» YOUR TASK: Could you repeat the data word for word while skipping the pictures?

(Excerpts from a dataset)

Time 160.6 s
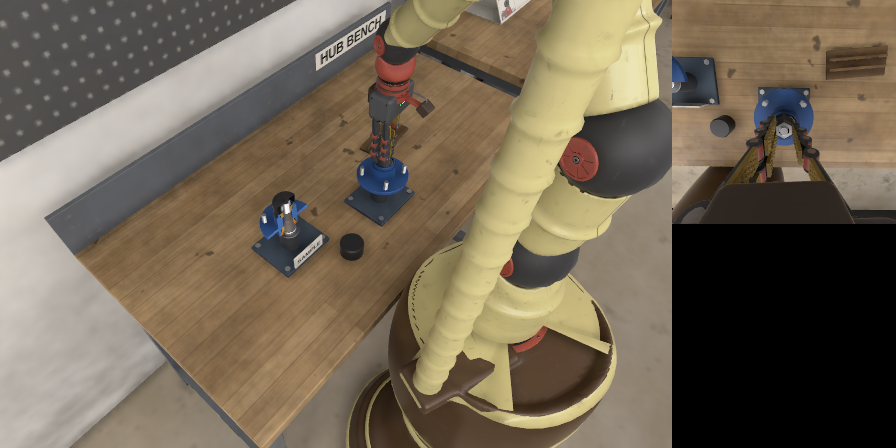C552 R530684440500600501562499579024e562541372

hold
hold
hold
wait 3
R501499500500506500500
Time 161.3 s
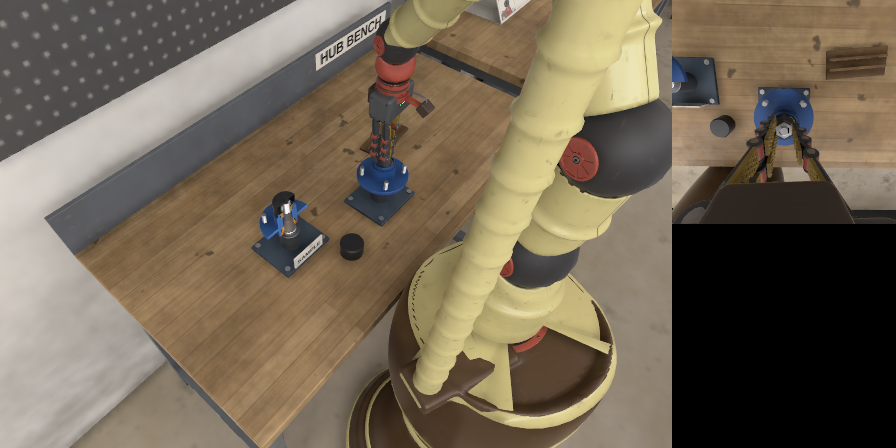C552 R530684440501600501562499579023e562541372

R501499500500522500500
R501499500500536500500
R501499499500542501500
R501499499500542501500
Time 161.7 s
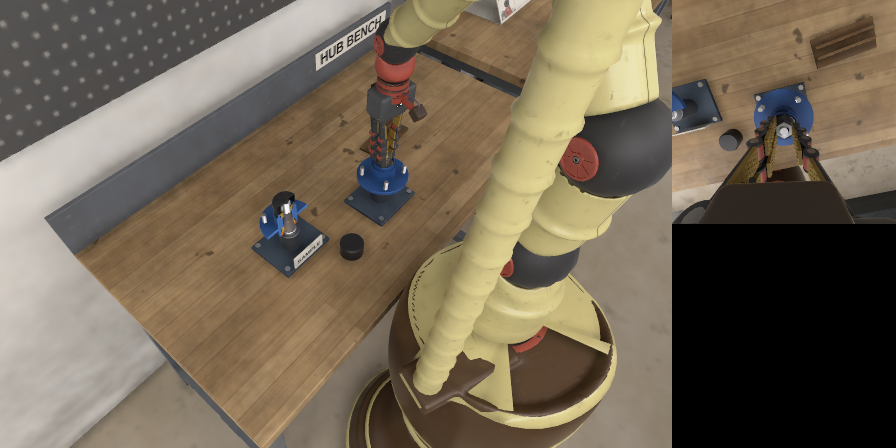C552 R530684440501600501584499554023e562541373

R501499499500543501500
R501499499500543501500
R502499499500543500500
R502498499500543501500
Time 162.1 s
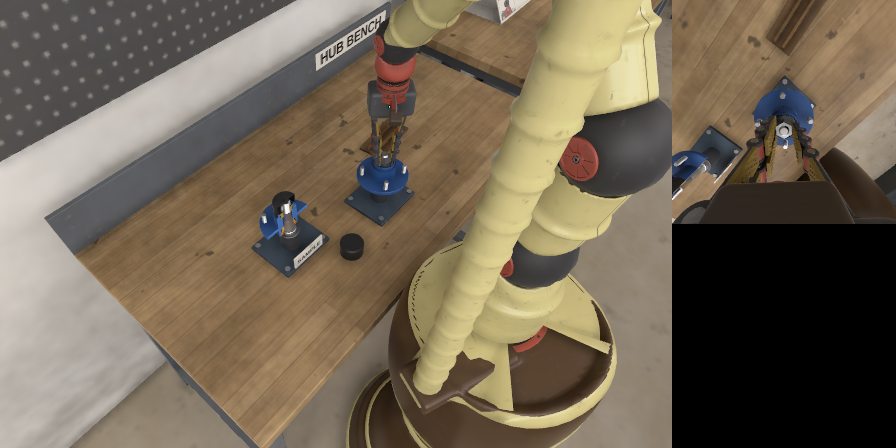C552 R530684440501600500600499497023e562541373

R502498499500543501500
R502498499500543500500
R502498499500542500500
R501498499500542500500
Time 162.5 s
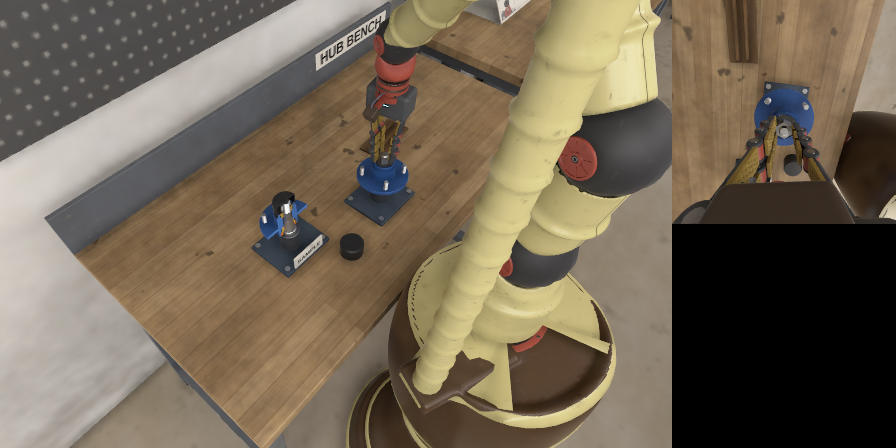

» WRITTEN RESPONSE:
Time 160.6 s
C552 R530684440500600501562499579024e562541372

hold
hold
hold
wait 3
R501499500500506500500
Time 161.3 s
C552 R530684440501600501562499579023e562541372

R501499500500522500500
R501499500500536500500
R501499499500542501500
R501499499500542501500
Time 161.7 s
C552 R530684440501600501584499554023e562541373

R501499499500543501500
R501499499500543501500
R502499499500543500500
R502498499500543501500
Time 162.1 s
C552 R530684440501600500600499497023e562541373

R502498499500543501500
R502498499500543500500
R502498499500542500500
R501498499500542500500
Time 162.5 s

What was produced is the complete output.